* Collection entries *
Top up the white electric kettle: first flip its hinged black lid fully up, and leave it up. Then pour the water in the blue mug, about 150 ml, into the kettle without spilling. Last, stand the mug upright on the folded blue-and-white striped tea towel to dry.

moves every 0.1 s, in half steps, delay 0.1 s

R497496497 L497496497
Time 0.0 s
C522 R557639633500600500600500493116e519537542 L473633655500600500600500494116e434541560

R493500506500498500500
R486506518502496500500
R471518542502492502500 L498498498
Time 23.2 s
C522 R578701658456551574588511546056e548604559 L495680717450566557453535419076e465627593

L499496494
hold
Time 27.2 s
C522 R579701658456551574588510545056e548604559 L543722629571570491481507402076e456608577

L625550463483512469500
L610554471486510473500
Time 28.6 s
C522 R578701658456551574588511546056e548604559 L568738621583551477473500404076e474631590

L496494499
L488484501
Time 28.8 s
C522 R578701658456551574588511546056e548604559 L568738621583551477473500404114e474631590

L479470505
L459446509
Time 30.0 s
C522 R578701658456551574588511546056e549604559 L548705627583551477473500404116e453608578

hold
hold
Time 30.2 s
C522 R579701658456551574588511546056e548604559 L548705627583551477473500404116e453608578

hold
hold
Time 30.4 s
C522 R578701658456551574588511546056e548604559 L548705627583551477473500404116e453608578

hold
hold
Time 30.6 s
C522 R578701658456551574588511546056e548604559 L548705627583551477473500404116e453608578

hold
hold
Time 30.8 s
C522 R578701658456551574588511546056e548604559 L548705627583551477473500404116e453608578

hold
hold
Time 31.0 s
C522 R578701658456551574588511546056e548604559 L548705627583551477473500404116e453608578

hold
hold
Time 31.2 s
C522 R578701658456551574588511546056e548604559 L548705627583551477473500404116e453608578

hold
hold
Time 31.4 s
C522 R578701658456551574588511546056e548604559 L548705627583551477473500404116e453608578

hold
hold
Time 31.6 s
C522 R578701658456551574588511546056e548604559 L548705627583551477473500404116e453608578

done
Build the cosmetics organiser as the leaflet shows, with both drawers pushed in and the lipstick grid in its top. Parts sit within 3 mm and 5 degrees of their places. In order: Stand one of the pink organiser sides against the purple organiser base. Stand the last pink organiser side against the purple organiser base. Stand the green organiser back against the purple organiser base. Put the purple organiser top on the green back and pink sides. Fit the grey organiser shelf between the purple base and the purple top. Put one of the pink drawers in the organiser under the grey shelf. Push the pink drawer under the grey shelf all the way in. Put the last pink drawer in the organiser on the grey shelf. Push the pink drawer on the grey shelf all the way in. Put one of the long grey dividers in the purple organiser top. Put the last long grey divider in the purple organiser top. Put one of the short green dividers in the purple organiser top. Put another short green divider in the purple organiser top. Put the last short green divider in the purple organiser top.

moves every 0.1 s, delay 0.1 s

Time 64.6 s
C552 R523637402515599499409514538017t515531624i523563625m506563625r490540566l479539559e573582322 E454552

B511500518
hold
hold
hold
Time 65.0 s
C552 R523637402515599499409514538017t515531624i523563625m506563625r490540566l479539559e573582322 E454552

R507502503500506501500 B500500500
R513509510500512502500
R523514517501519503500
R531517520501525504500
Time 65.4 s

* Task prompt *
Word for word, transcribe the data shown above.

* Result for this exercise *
Top up the white electric kettle: first flip its hinged black lid fully up, and leave it up. Then pour the water in the blue mug, about 150 ml, into the kettle without spilling. Last, stand the mug upright on the folded blue-and-white striped tea towel to dry.

moves every 0.1 s, in half steps, delay 0.1 s

R497496497 L497496497
Time 0.0 s
C522 R557639633500600500600500493116e519537542 L473633655500600500600500494116e434541560

R493500506500498500500
R486506518502496500500
R471518542502492502500 L498498498
Time 23.2 s
C522 R578701658456551574588511546056e548604559 L495680717450566557453535419076e465627593

L499496494
hold
Time 27.2 s
C522 R579701658456551574588510545056e548604559 L543722629571570491481507402076e456608577

L625550463483512469500
L610554471486510473500
Time 28.6 s
C522 R578701658456551574588511546056e548604559 L568738621583551477473500404076e474631590

L496494499
L488484501
Time 28.8 s
C522 R578701658456551574588511546056e548604559 L568738621583551477473500404114e474631590

L479470505
L459446509
Time 30.0 s
C522 R578701658456551574588511546056e549604559 L548705627583551477473500404116e453608578

hold
hold
Time 30.2 s
C522 R579701658456551574588511546056e548604559 L548705627583551477473500404116e453608578

hold
hold
Time 30.4 s
C522 R578701658456551574588511546056e548604559 L548705627583551477473500404116e453608578

hold
hold
Time 30.6 s
C522 R578701658456551574588511546056e548604559 L548705627583551477473500404116e453608578

hold
hold
Time 30.8 s
C522 R578701658456551574588511546056e548604559 L548705627583551477473500404116e453608578

hold
hold
Time 31.0 s
C522 R578701658456551574588511546056e548604559 L548705627583551477473500404116e453608578

hold
hold
Time 31.2 s
C522 R578701658456551574588511546056e548604559 L548705627583551477473500404116e453608578

hold
hold
Time 31.4 s
C522 R578701658456551574588511546056e548604559 L548705627583551477473500404116e453608578

hold
hold
Time 31.6 s
C522 R578701658456551574588511546056e548604559 L548705627583551477473500404116e453608578

done
Build the cosmetics organiser as the leaflet shows, with both drawers pushed in and the lipstick grid in its top. Parts sit within 3 mm and 5 degrees of their places. In order: Stand one of the pink organiser sides against the purple organiser base. Stand the last pink organiser side against the purple organiser base. Stand the green organiser back against the purple organiser base. Put the purple organiser top on the green back and pink sides. Fit the grey organiser shelf between the purple base and the purple top. Put one of the pink drawers in the organiser under the grey shelf. Push the pink drawer under the grey shelf all the way in. Put the last pink drawer in the organiser on the grey shelf. Push the pink drawer on the grey shelf all the way in. Put one of the long grey dividers in the purple organiser top. Put the last long grey divider in the purple organiser top. Put one of the short green dividers in the purple organiser top. Put another short green divider in the purple organiser top. Put the last short green divider in the purple organiser top.

moves every 0.1 s, delay 0.1 s

Time 64.6 s
C552 R523637402515599499409514538017t515531624i523563625m506563625r490540566l479539559e573582322 E454552

B511500518
hold
hold
hold
Time 65.0 s
C552 R523637402515599499409514538017t515531624i523563625m506563625r490540566l479539559e573582322 E454552

R507502503500506501500 B500500500
R513509510500512502500
R523514517501519503500
R531517520501525504500
Time 65.4 s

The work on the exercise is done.